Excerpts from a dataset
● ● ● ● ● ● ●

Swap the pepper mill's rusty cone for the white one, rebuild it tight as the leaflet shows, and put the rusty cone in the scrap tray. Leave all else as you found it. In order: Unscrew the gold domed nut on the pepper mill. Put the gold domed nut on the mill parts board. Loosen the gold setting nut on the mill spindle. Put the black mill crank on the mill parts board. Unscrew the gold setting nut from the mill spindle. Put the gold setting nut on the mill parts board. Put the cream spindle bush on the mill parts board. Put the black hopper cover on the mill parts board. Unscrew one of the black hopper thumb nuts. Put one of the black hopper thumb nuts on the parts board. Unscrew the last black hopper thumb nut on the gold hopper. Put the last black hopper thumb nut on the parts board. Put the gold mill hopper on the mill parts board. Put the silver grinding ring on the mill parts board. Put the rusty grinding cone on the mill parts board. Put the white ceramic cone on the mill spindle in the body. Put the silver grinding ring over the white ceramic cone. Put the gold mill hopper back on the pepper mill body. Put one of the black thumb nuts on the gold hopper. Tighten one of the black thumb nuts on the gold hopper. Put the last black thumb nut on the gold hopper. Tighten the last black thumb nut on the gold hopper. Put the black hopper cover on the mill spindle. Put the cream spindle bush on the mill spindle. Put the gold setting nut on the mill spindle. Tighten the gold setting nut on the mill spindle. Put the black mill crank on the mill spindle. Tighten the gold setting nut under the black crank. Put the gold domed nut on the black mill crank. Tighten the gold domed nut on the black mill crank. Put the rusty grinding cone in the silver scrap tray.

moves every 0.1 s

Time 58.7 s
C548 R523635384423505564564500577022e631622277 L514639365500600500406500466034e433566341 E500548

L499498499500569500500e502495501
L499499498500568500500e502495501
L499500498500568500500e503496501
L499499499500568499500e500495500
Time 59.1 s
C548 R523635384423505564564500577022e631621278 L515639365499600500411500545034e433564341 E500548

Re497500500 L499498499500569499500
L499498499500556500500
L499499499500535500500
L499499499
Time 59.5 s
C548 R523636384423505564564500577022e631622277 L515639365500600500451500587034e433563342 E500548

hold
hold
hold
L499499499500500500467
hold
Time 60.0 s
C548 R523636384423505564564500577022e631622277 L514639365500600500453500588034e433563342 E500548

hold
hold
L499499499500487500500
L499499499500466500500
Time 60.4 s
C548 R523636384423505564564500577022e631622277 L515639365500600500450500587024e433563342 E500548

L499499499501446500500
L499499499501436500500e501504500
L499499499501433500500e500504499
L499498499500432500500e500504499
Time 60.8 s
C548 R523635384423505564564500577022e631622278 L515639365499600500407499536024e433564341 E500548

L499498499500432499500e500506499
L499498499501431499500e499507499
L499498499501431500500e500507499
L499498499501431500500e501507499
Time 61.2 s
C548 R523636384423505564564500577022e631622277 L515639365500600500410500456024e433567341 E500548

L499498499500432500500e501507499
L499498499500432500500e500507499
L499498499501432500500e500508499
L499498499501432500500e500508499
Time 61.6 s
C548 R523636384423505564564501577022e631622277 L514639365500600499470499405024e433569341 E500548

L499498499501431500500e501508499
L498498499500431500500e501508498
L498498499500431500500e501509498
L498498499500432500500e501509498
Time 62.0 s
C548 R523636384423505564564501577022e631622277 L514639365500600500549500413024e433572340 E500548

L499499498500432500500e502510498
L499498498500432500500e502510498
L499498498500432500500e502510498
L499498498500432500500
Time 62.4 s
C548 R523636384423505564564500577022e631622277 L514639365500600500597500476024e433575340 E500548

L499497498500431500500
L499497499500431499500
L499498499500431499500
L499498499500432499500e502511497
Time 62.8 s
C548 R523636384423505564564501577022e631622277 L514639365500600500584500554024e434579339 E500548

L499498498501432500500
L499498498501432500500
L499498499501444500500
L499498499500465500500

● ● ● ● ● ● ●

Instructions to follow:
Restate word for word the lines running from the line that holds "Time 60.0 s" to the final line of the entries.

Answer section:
Time 60.0 s
C548 R523636384423505564564500577022e631622277 L514639365500600500453500588034e433563342 E500548

hold
hold
L499499499500487500500
L499499499500466500500
Time 60.4 s
C548 R523636384423505564564500577022e631622277 L515639365500600500450500587024e433563342 E500548

L499499499501446500500
L499499499501436500500e501504500
L499499499501433500500e500504499
L499498499500432500500e500504499
Time 60.8 s
C548 R523635384423505564564500577022e631622278 L515639365499600500407499536024e433564341 E500548

L499498499500432499500e500506499
L499498499501431499500e499507499
L499498499501431500500e500507499
L499498499501431500500e501507499
Time 61.2 s
C548 R523636384423505564564500577022e631622277 L515639365500600500410500456024e433567341 E500548

L499498499500432500500e501507499
L499498499500432500500e500507499
L499498499501432500500e500508499
L499498499501432500500e500508499
Time 61.6 s
C548 R523636384423505564564501577022e631622277 L514639365500600499470499405024e433569341 E500548

L499498499501431500500e501508499
L498498499500431500500e501508498
L498498499500431500500e501509498
L498498499500432500500e501509498
Time 62.0 s
C548 R523636384423505564564501577022e631622277 L514639365500600500549500413024e433572340 E500548

L499499498500432500500e502510498
L499498498500432500500e502510498
L499498498500432500500e502510498
L499498498500432500500
Time 62.4 s
C548 R523636384423505564564500577022e631622277 L514639365500600500597500476024e433575340 E500548

L499497498500431500500
L499497499500431499500
L499498499500431499500
L499498499500432499500e502511497
Time 62.8 s
C548 R523636384423505564564501577022e631622277 L514639365500600500584500554024e434579339 E500548

L499498498501432500500
L499498498501432500500
L499498499501444500500
L499498499500465500500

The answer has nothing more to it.